A sessão ocorreu sob controle republicano das duas Casas, mas com pesquisas indicando risco de perda de ao menos uma delas nas chamadas “midterms”. Toda a Câmara será renovada, e um terço do Senado estará em disputa.
Ao longo do pronunciamento, Trump alternou ameaças externas, defesa de sua política econômica e ataques à oposição. A política externa ganhou espaço central. O presidente acusou o Irã de tentar desenvolver armas nucleares e mísseis capazes de atingir os EUA. “Nenhuma nação deve jamais duvidar da determinação da América. Temos as Forças Armadas mais poderosas da Terra”, afirmou. “Espero que raramente precisemos usá-las. Isso se chama paz por meio da força”, acrescentou.

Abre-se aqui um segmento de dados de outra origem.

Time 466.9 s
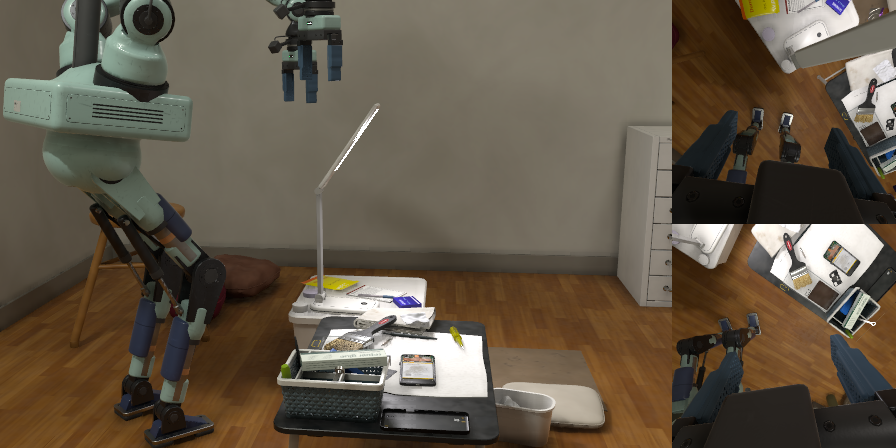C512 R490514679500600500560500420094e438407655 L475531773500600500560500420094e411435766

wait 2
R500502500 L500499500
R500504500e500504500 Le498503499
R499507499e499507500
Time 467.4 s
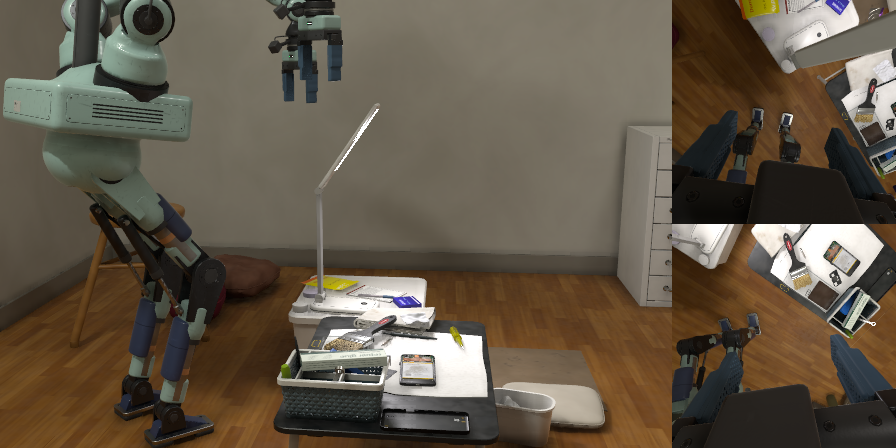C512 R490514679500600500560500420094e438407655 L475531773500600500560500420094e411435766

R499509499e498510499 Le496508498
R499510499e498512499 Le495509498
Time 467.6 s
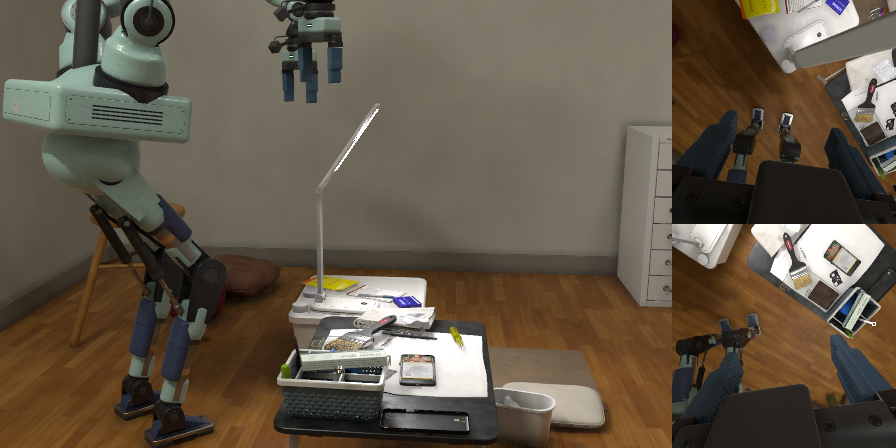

Ele declarou preferir uma solução diplomática para as tensões com Teerã, mas reforçou: “jamais permitirei que o maior patrocinador do terrorismo no mundo tenha uma arma nuclear”. O republicano relembrou ataques realizados em junho de 2025 contra alvos iranianos e disse que o país foi alertado a não retomar o programa nuclear. O governo iraniano reagiu, classificando as acusações como “grandes mentiras” e acusando Washington de promover uma “campanha de desinformação”.
Trump também citou a captura de Nicolás Maduro, ocorrida em 3 de janeiro, e afirmou que a operação representou “uma vitória colossal” para a segurança norte-americana. Segundo ele, o venezuelano está preso em Nova York e será julgado nos próximos meses. O presidente disse ainda que trabalha com a presidente interina, Delcy Rodríguez, e defendeu a restauração do domínio dos EUA no hemisfério ocidental.

Trump fala sobre políticas migratórias
Na área migratória, o discurso foi marcado por confrontos verbais. Trump voltou a associar imigração irregular à criminalidade e cobrou a aprovação de novas leis, incluindo exigência de documento de identidade e comprovação de cidadania nas eleições e o fim das chamadas “cidades-santuário”. Em provocação, pediu que se levantassem os que defendem priorizar cidadãos norte-americanos; os democratas permaneceram sentados. Houve bate-boca no plenário, e a deputada Ilhan Omar gritou que o presidente era um mentiroso.
Outro momento tenso ocorreu logo no início da sessão, quando o deputado democrata Al Green, do Texas, levantou-se e ergueu um cartaz em protesto enquanto Trump iniciava sua fala. Diante da recusa do parlamentar em interromper o ato, a presidência da sessão determinou sua retirada. Seguranças o escoltaram para fora do plenário, sob reações divididas entre aplausos de republicanos e críticas de democratas.

Na economia, Trump utilizou os primeiros 40 minutos para exaltar indicadores e afirmar que herdou um país em crise. Disse que a inflação está em queda, a renda em alta e a produção de energia em nível recorde, além de elogiar o pacote aprovado em julho de 2025 que reduz impostos, mas ampliou a dívida nacional. Também criticou a decisão da Suprema Corte dos EUA que derrubou tarifas impostas a outros países, entre eles o Brasil, classificando-a como “frustrante”.
Ainda, ao mencionar o combate ao narcotráfico, o presidente citou a operação no México que resultou na morte de Nemesio Oseguera Cervantes, o “El Mencho”, líder do Cartel Jalisco Nova Geração. “Nós derrubamos o chefe do cartel mais importante do México”, afirmou.